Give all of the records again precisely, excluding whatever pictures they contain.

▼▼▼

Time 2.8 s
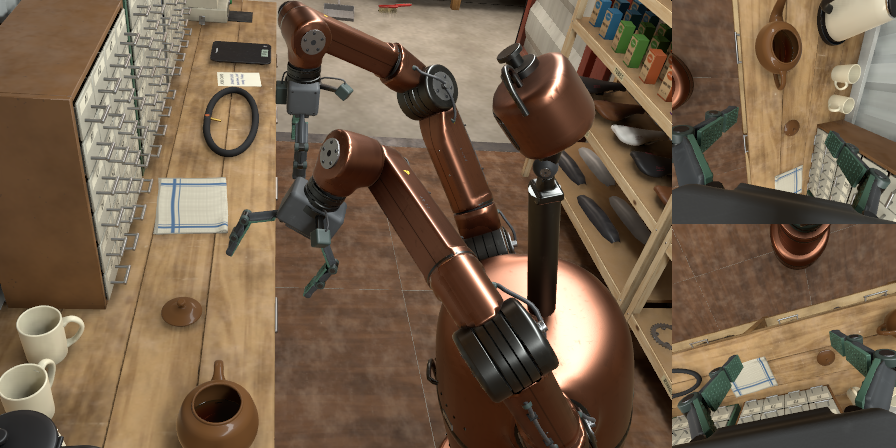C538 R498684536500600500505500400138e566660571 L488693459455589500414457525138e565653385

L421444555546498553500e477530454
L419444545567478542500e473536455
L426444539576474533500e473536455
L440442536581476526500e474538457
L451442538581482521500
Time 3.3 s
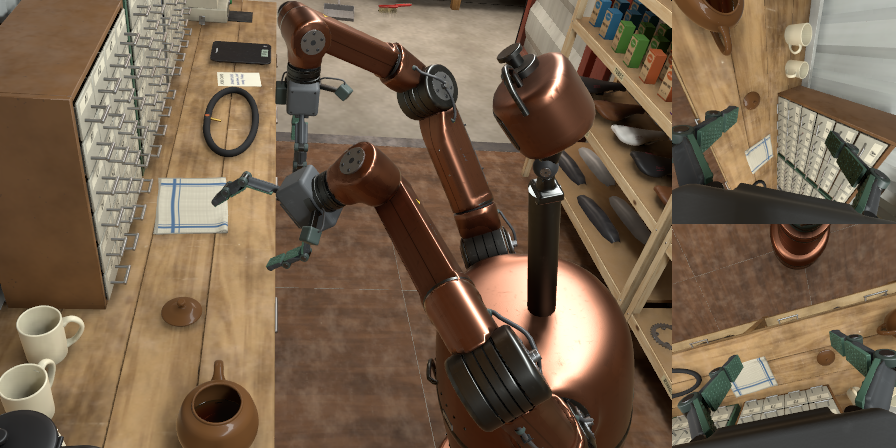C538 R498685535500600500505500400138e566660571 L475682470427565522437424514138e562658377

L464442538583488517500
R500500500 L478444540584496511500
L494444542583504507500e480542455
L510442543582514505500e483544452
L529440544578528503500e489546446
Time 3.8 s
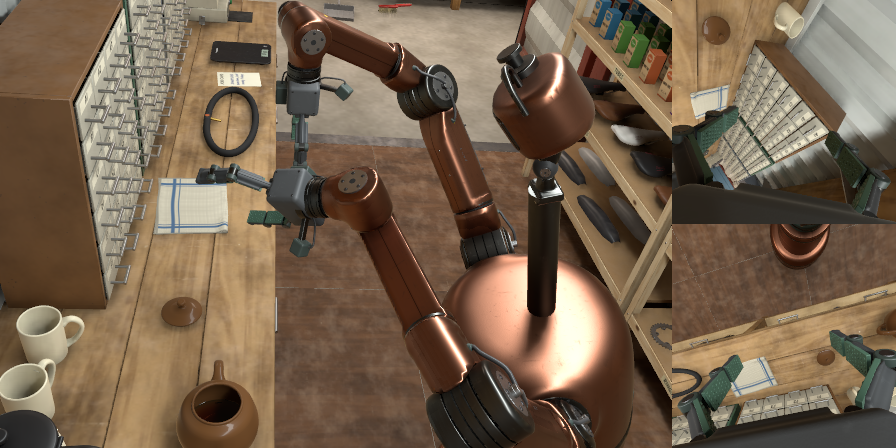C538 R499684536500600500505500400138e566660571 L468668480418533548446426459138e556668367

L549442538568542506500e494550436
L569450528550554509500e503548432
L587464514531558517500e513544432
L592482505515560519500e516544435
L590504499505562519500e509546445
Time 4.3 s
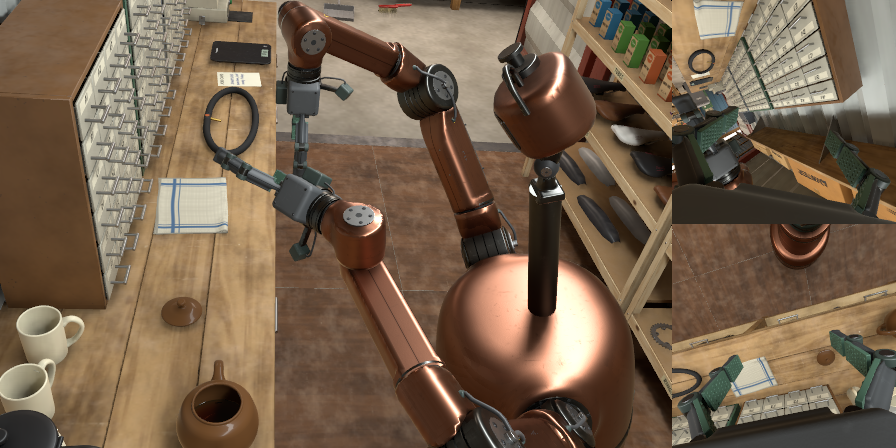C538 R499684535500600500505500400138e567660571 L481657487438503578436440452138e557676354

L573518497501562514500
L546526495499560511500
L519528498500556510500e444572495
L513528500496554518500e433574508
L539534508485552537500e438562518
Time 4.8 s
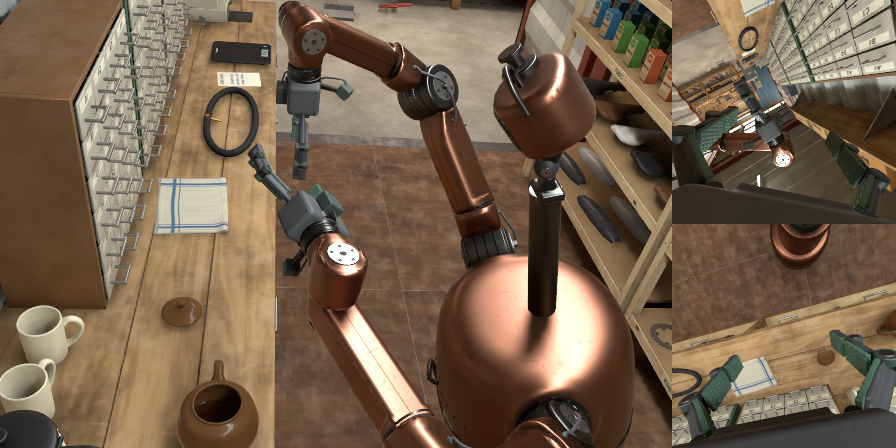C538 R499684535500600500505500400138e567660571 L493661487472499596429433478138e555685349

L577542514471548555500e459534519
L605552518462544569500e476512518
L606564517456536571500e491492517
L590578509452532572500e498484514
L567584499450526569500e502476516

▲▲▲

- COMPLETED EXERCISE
Time 2.8 s
C538 R498684536500600500505500400138e566660571 L488693459455589500414457525138e565653385

L421444555546498553500e477530454
L419444545567478542500e473536455
L426444539576474533500e473536455
L440442536581476526500e474538457
L451442538581482521500
Time 3.3 s
C538 R498685535500600500505500400138e566660571 L475682470427565522437424514138e562658377

L464442538583488517500
R500500500 L478444540584496511500
L494444542583504507500e480542455
L510442543582514505500e483544452
L529440544578528503500e489546446
Time 3.8 s
C538 R499684536500600500505500400138e566660571 L468668480418533548446426459138e556668367

L549442538568542506500e494550436
L569450528550554509500e503548432
L587464514531558517500e513544432
L592482505515560519500e516544435
L590504499505562519500e509546445
Time 4.3 s
C538 R499684535500600500505500400138e567660571 L481657487438503578436440452138e557676354

L573518497501562514500
L546526495499560511500
L519528498500556510500e444572495
L513528500496554518500e433574508
L539534508485552537500e438562518
Time 4.8 s
C538 R499684535500600500505500400138e567660571 L493661487472499596429433478138e555685349

L577542514471548555500e459534519
L605552518462544569500e476512518
L606564517456536571500e491492517
L590578509452532572500e498484514
L567584499450526569500e502476516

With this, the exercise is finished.